Пинкертон только что приписал ему высокие качества. Конечно, он казался очень откровенным, и я снова всматривался в него, стараясь подметить, если возможно, эту добродетель на его лице. Оно было, красно, и широко, и взволновано, и, как мне казалось, фальшиво. Казалось, этот человек томился какой-то неведомой тревогой; не замечая, что за ним наблюдают, он грыз себе ногти, хмурился или бросал быстрые, пытливые и испуганные взгляды на проходящих. Я все еще смотрел на него, точно очарованный, когда начался аукцион.

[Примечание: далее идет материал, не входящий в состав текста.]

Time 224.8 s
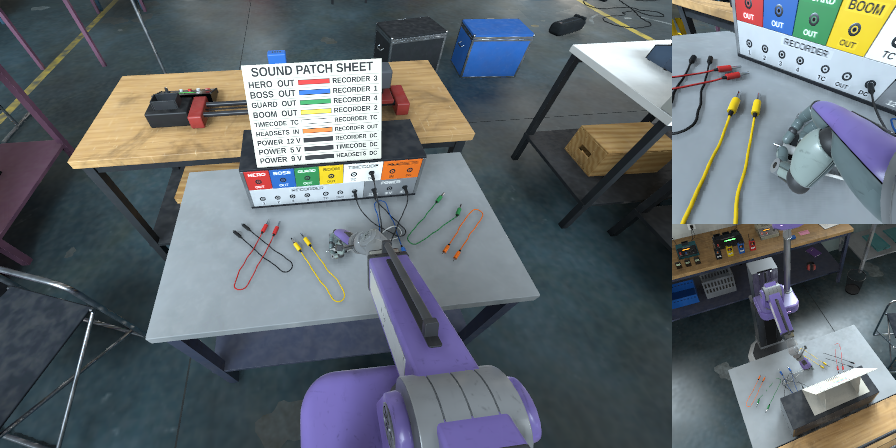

Кое-какие формальности были исполнены при непрерывном непочтительном дурачестве ребят; а затем при чуть-чуть большем внимании аукционист распевал песню сирены:
— Прекрасный бриг, ценные принадлежности, новая медь, замечательный, отборный груз; аукционист может назвать его безусловно надежным обеспечением; да, джентльмены, он пойдет дальше, он определит цифру; он не колеблется (все тот же самый аукционист) определить цифру; покупатель может рассчитывать, продав то и се, и пятое и десятое, выручить сумму, равную полной оценке стоимости груза; иными словами, джентльмены, сумму в десять тысяч долларов.
В ответ на это скромное заявление с потолка, как раз над головой аукциониста (полагаю, не без участия какого-нибудь зрителя с чревовещательными способностями) раздалось ясное «кукареку», встреченное общим хохотом, к которому любезно присоединился сам аукционист.
— Итак, джентльмены, что вы скажете? — продолжал этот джентльмен, поглядывая на Пинкертона. — Что вы скажете по поводу этого замечательного благоприятного случая?
— Сто долларов, — сказал Пинкертон.
— Мистер Пинкертон дает сто долларов, — объявил аукционист, — сто долларов. Не надбавит ли кто-нибудь из джентльменов? Сто долларов, только сто долларов…
Аукционист тянул свою песню, а я с каким-то смешанным чувством симпатии и удивления следил за нескрываемым волнением капитана Трента, как вдруг мы все были поражены заявлением надбавки.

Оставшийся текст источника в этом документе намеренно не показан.